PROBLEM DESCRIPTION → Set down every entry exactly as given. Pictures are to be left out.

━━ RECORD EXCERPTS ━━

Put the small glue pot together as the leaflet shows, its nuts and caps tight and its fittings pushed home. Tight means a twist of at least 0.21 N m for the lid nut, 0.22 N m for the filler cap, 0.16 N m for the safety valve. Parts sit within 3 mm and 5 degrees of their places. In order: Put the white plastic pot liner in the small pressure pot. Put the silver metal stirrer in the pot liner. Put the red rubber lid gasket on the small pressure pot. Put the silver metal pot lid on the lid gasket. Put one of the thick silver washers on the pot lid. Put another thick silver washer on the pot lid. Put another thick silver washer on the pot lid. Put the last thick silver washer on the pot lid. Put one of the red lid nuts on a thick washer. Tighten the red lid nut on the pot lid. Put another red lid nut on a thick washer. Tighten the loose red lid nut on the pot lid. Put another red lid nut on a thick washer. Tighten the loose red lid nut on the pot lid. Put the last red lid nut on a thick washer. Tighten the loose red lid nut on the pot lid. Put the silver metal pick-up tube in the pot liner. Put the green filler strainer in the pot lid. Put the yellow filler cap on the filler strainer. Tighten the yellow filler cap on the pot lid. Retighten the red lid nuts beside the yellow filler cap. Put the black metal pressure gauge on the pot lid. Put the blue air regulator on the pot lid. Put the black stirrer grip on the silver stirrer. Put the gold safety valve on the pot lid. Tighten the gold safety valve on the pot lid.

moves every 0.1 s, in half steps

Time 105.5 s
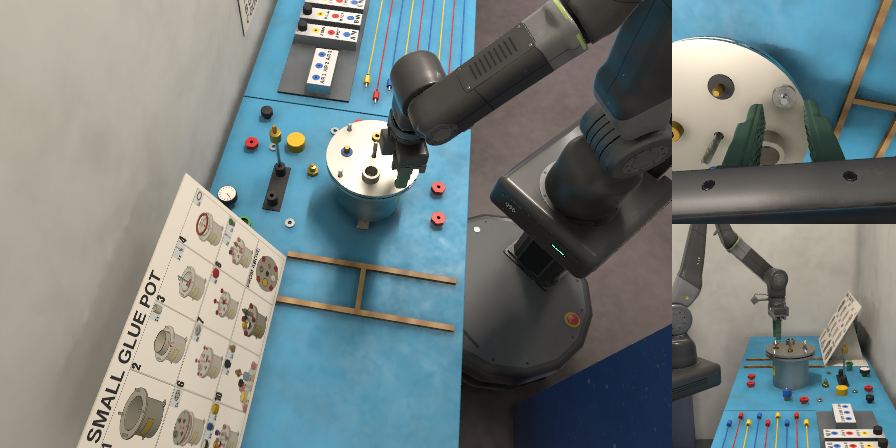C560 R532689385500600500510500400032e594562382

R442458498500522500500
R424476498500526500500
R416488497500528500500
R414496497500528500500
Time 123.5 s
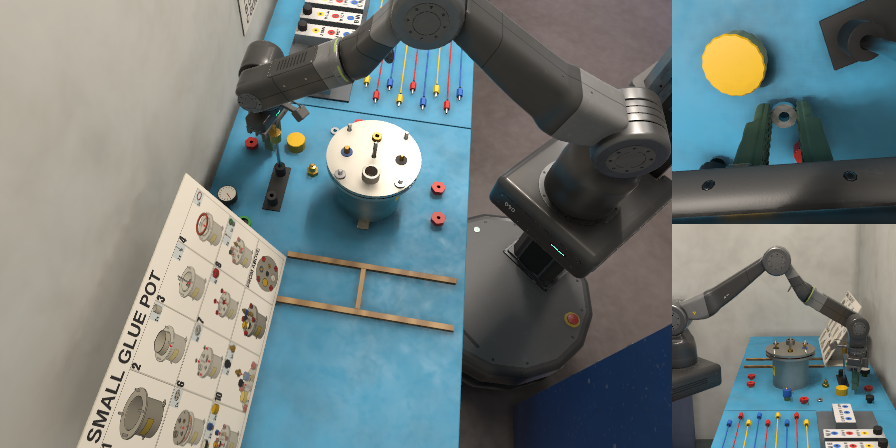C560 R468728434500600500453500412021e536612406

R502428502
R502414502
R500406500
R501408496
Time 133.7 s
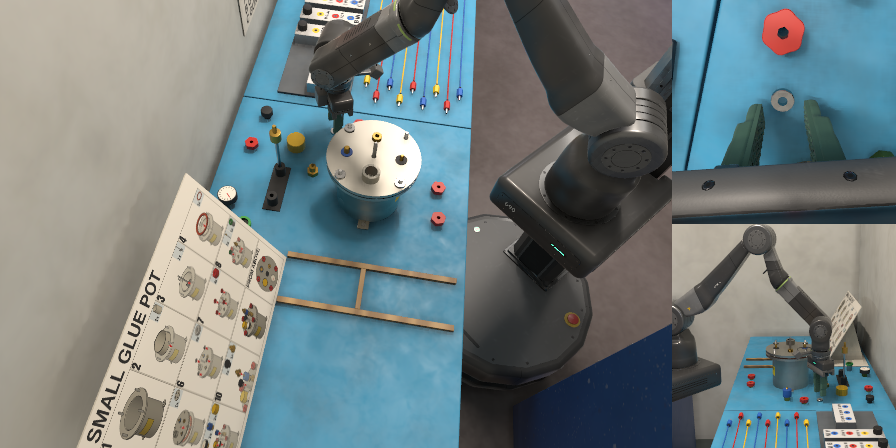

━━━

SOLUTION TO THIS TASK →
Put the small glue pot together as the leaflet shows, its nuts and caps tight and its fittings pushed home. Tight means a twist of at least 0.21 N m for the lid nut, 0.22 N m for the filler cap, 0.16 N m for the safety valve. Parts sit within 3 mm and 5 degrees of their places. In order: Put the white plastic pot liner in the small pressure pot. Put the silver metal stirrer in the pot liner. Put the red rubber lid gasket on the small pressure pot. Put the silver metal pot lid on the lid gasket. Put one of the thick silver washers on the pot lid. Put another thick silver washer on the pot lid. Put another thick silver washer on the pot lid. Put the last thick silver washer on the pot lid. Put one of the red lid nuts on a thick washer. Tighten the red lid nut on the pot lid. Put another red lid nut on a thick washer. Tighten the loose red lid nut on the pot lid. Put another red lid nut on a thick washer. Tighten the loose red lid nut on the pot lid. Put the last red lid nut on a thick washer. Tighten the loose red lid nut on the pot lid. Put the silver metal pick-up tube in the pot liner. Put the green filler strainer in the pot lid. Put the yellow filler cap on the filler strainer. Tighten the yellow filler cap on the pot lid. Retighten the red lid nuts beside the yellow filler cap. Put the black metal pressure gauge on the pot lid. Put the blue air regulator on the pot lid. Put the black stirrer grip on the silver stirrer. Put the gold safety valve on the pot lid. Tighten the gold safety valve on the pot lid.

moves every 0.1 s, in half steps

Time 105.5 s
C560 R532689385500600500510500400032e594562382

R442458498500522500500
R424476498500526500500
R416488497500528500500
R414496497500528500500
Time 123.5 s
C560 R468728434500600500453500412021e536612406

R502428502
R502414502
R500406500
R501408496
Time 133.7 s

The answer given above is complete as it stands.